How high can confidence go?

This confidence should be a self-fulfilling prophecy. As consumers feel better, they spend more, and the economy grows faster. This is what we have seen for the past several years, and it works. At some point, however, that confidence peaks and spending power is exhausted. When confidence rolls over, the process goes into reverse. With confidence at a 17-year high, just how much higher can it go?

We have limited data to answer this question. But what we do have is fairly recent and—given the consistency of the survey—fairly reliable.

A closer look at the numbers

In the chart below, you can see the current confidence number (in light blue) and the lagged confidence number (in dark blue) set to make 2017 equal to 1999.

consumer confidence

Two things jump out at me from this chart. First is the high correlation (0.88). In terms of economic statistics, that is almost identical. For the confidence trend over the past decade to be that close of a match to the 1990s, ending in 1999, suggests something similar is very likely going on.

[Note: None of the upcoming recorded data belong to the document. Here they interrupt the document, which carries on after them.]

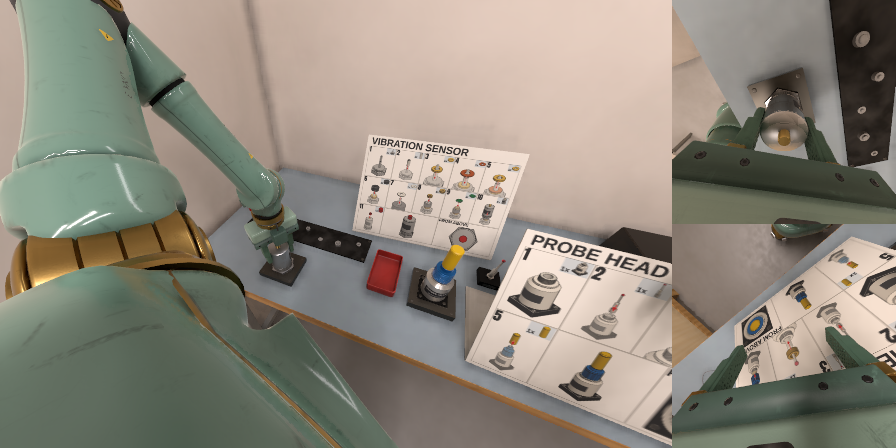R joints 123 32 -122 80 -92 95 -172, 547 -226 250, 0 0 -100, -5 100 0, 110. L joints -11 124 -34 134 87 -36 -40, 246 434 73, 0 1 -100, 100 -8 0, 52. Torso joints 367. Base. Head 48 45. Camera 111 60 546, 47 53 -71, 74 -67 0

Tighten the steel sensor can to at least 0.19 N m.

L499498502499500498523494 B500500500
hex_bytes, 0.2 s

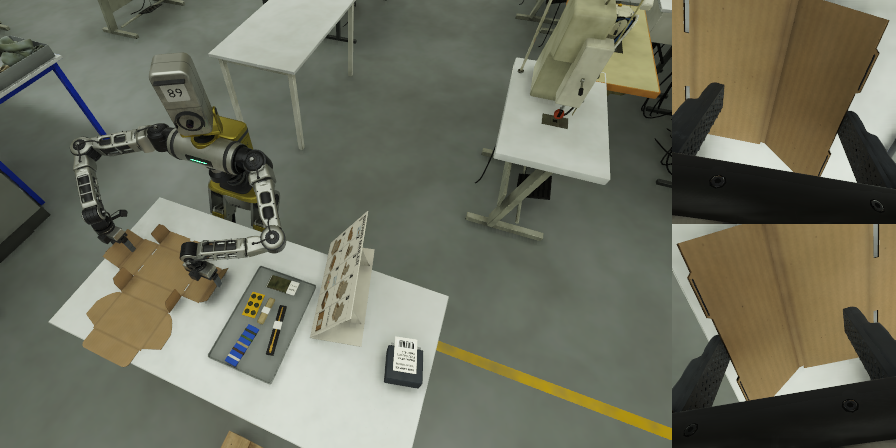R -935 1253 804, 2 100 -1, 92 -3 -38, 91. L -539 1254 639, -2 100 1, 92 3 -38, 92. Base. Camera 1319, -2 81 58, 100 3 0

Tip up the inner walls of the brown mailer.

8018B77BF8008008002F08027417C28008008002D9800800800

The second thing I see is that although confidence is now at a 17-year high, it can still go higher. How high? No one knows, but the peak level of the dot-com boom, at just under 145, seems like a reasonable top number. That is also the highest number ever observed, in data going back to 1967. So, let’s call 145 the upper limit here.

With consumer confidence now at around 126, we have 19 points of upside to go. Looking at the data, when confidence starts rising again, it takes about a year to rise 20 points (per 2013–2014 and 2016–2017 on the chart). With all of the good news I mentioned above, it doesn’t seem unreasonable to see confidence rise for another year or so—and that would take us close to the upper limit.

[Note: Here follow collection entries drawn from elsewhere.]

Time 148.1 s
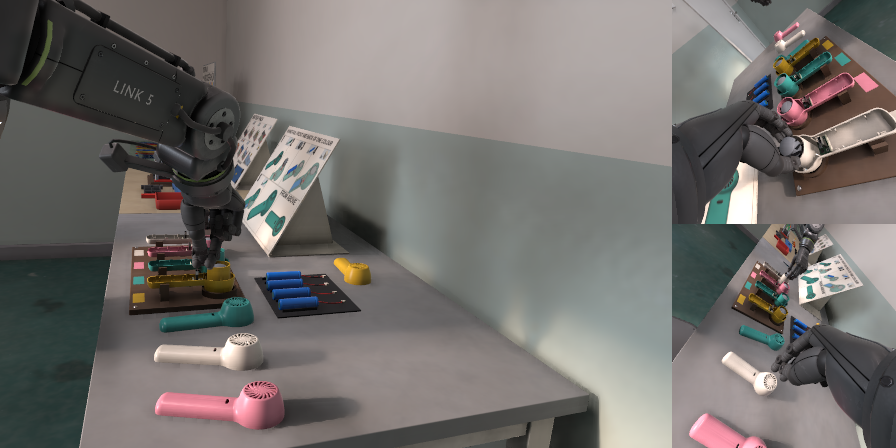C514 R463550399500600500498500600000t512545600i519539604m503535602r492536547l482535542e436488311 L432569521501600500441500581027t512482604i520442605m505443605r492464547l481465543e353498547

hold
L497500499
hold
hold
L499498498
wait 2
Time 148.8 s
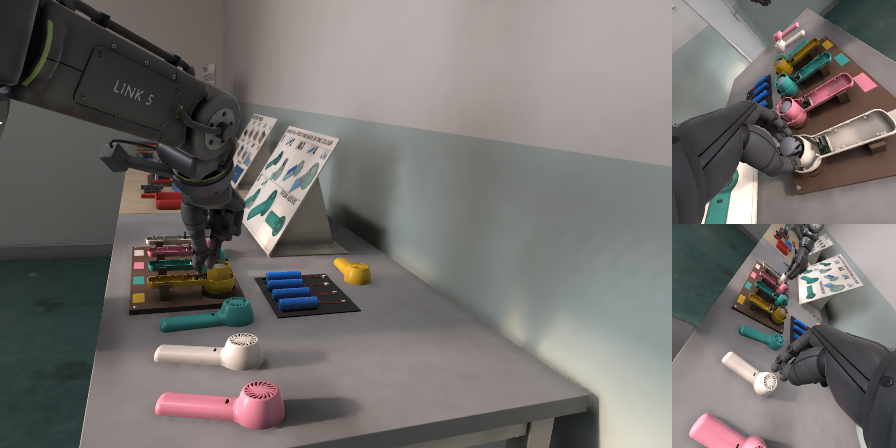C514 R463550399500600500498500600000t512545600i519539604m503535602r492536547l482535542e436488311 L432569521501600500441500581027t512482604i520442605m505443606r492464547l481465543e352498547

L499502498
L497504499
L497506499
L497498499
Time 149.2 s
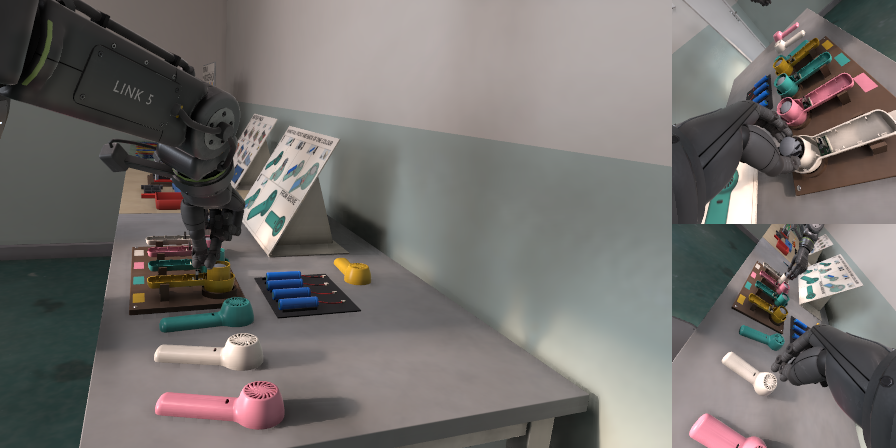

Keep watching the data (not the date)

When we look for the end of the cycle, we need to watch the data carefully. I am on record as saying that 2017 looks a lot like 1999 and that we might be headed for trouble in late 2018. This is an argument based on data, not the date. Looking at the above data, however, that 1999 comparison might be premature. From where we are now, it took two years to hit the peak, not one. We may have more time in the cycle than I initially thought.

You know what? That’s fine by me. In fact, it never really was about the date—although that sure made for a great story line—but about the data. Right now, the data shows that confidence is likely to peak a year out, but it could be longer.

Then again, as you can see above, we are not out of the woods yet for 1999 either. As always, we will keep watching the data. That, not the date, is what really matters.